Hastalığının sebeplerini toplumda ve ruhundaki yansımasında arayan Erbil’in yazarlığında da aynı yaklaşım vardır. Kendi iç dünyasıyla ilgilenen karakterleri konu aldığında, iç dünyanın toplumla olan ilişkisini her zaman ortaya koymuştur. Toplumun bilinçaltında bastırılan travmatik olaylar aniden metinde ortaya çıkar. Bazen gazete küpürü, bazen kopuk bir hatıra olarak karşımıza çıkar.
Aslı Erdoğan
“Mesela yazmak bir tanıklık mı? Dış dünyada şiddetin karşısında yazarın yaptığı tanıklık aslında bencilce bir eylem mi, yoksa öteki için yapılan bir eylem mi? Ötekine anlatmak kendi acından seni kurtarmak için mi, yoksa daha çok, kendi acınla yüzleşmek için mi?”

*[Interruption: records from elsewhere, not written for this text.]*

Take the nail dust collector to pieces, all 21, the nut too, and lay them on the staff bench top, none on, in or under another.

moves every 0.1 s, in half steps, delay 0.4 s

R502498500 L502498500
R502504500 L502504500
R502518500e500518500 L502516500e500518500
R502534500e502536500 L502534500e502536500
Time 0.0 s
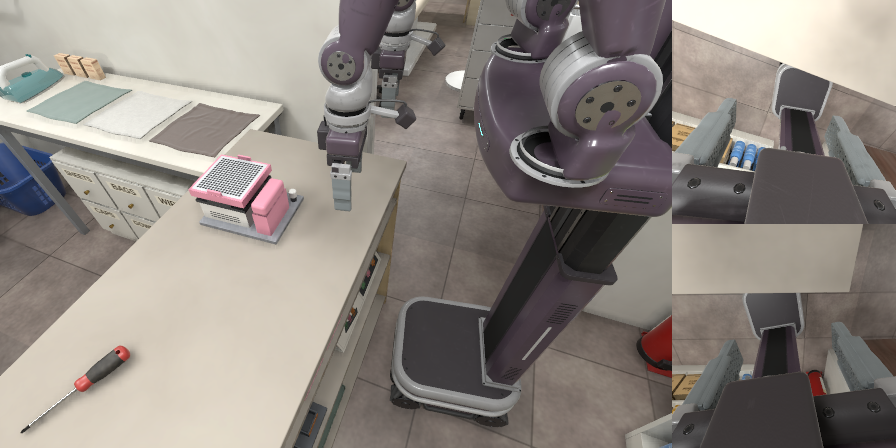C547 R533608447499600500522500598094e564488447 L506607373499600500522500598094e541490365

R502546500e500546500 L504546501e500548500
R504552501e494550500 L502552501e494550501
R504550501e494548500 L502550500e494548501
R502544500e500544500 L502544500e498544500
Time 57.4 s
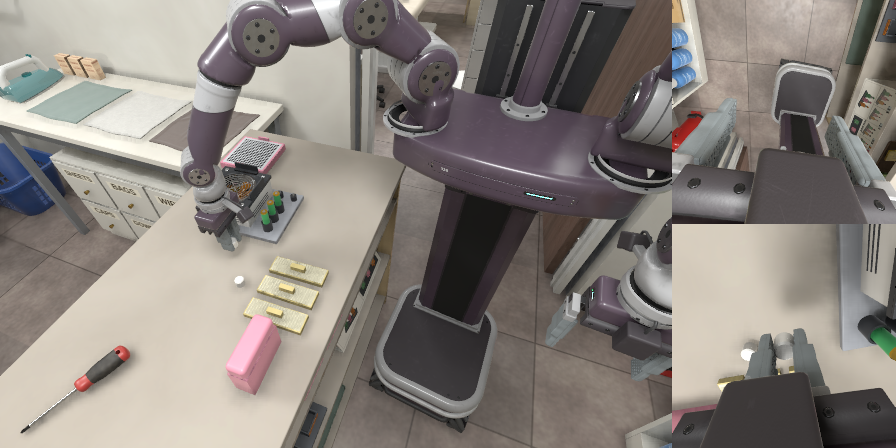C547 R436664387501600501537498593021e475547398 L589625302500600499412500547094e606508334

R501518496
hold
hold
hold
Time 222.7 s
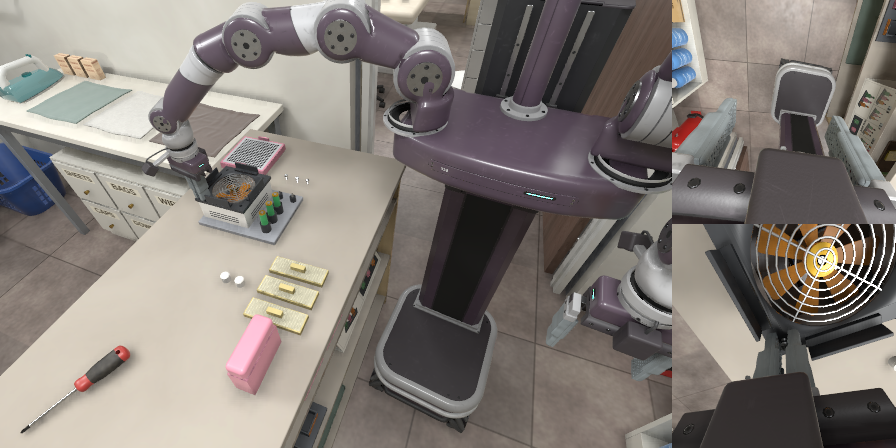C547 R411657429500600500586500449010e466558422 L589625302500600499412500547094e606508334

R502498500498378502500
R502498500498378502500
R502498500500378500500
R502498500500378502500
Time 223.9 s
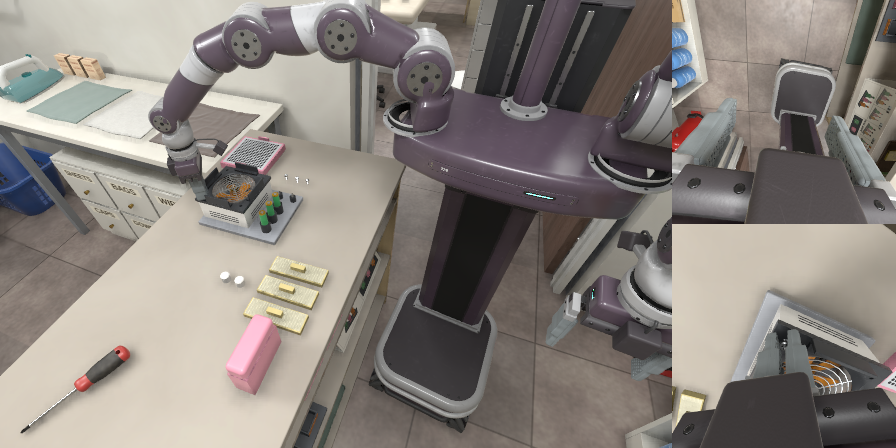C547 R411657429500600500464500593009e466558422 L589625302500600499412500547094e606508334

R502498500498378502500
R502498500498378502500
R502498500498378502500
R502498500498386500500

Aslı Erdoğan’ın eserlerinin temel bileşeni acı olduğu için, eserleri karamsar olarak nitelendirilir. Kitaplarında, iç ve dış dünya arasında çatışma ve etkileşim kurulmuştur. Dış dünyada yansıtılan şiddeti yazmak yerine beden üzerindeki izlerinden bahseder.

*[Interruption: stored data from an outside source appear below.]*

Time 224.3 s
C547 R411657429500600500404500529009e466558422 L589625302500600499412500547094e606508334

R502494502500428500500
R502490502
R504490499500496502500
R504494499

Duygularını, cesaretini, hayata olan bağlılığını yitiren kadın, bir noktada güçsüz düşmektedir. Kendini sadece ekonomik ve statü olarak güçlendirmeye çalışan kadın, bu şekilde gücünü yitirmeye başlar. Ne olduğunu unutan kadının, artık tek kurtarıcısı kendini yeniden tanımak ve yaşamaktır.
Kendin ol,
Duygularını hisset,
Düşüncelerini tanımla,
Fikirlerini harekete geçir,
Harekete geçirdiklerine odaklan,
Odaklan, harekete geç, düşün, hisset,
Kendin ol.
Unutma: Sorun Saçın Değil, Sorun Kadın!